Based on this input I have deducted the following tuning darktable (some is specific to my pc):

  1. Make sure that as much as possible is processed on the NVIDIA GPU. That means turn on OpenCL and prevent the Intel GPU from being used
  2. There are enough resources to edit images like the demo image effectively (no tiling). The speed of the GPU is the limiting factor.
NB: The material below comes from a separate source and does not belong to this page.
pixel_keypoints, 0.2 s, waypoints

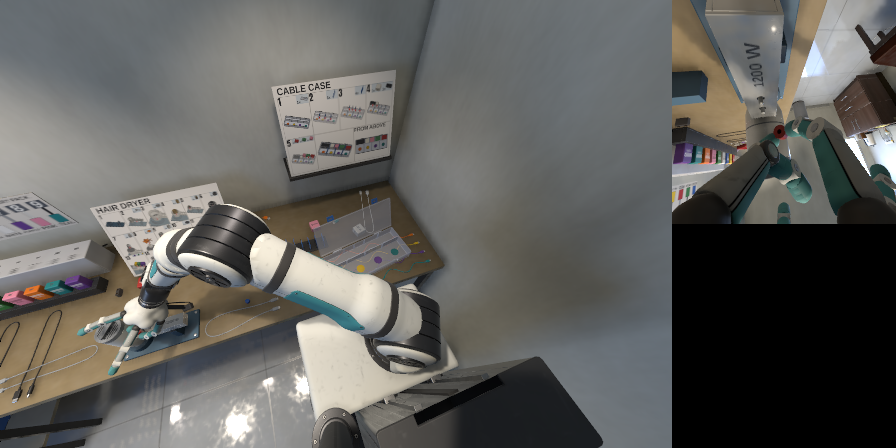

  3. Exporting is very hard on resources and runs for a very long time if processing on the NVIDIA GPU is not possible (due to lack of memory). Even tiling slows down the export a lot.
  4. The NVIDIA card is seldom used in everyday situations (only when processing video, Photoshop, NORTON security scanning and darktable and maybe few other special cases)

So:
The default OpenCl setting is not ideal in this situation since it explicitly prevents the NVIDIA GPU from processing the preview.
There are a number of ways to prevent the Intel GPU from being used. The INTEL GPU can be removed from the system or deactivated with possible consequences for battery life and other problems.
Use of the INTEL GPU can also be prevented with several different settings in darktable. Iā€™m not sure whether any one method is clearly superior to others. It seems that darktable all by itself selects the NVIDIA card if allowed.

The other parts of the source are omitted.